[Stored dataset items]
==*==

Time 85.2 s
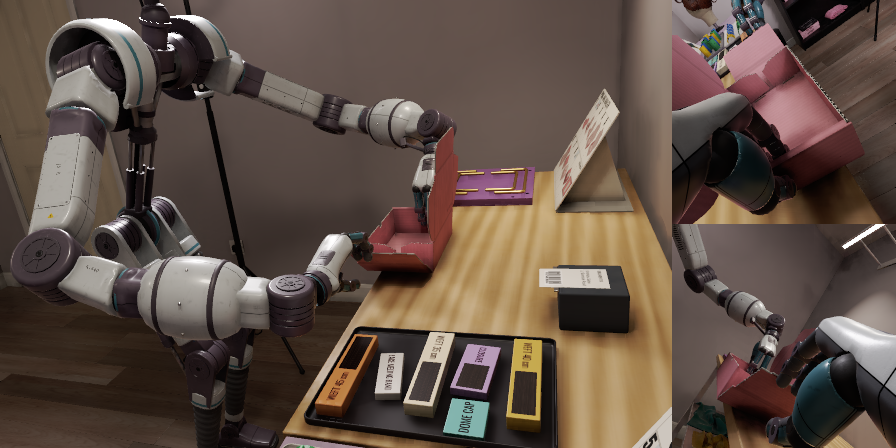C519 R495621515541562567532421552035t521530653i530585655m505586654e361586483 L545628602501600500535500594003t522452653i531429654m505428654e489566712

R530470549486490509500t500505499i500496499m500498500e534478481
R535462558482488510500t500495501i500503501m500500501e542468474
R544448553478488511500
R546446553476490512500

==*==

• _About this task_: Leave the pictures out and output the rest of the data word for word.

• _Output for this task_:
Time 85.2 s
C519 R495621515541562567532421552035t521530653i530585655m505586654e361586483 L545628602501600500535500594003t522452653i531429654m505428654e489566712

R530470549486490509500t500505499i500496499m500498500e534478481
R535462558482488510500t500495501i500503501m500500501e542468474
R544448553478488511500
R546446553476490512500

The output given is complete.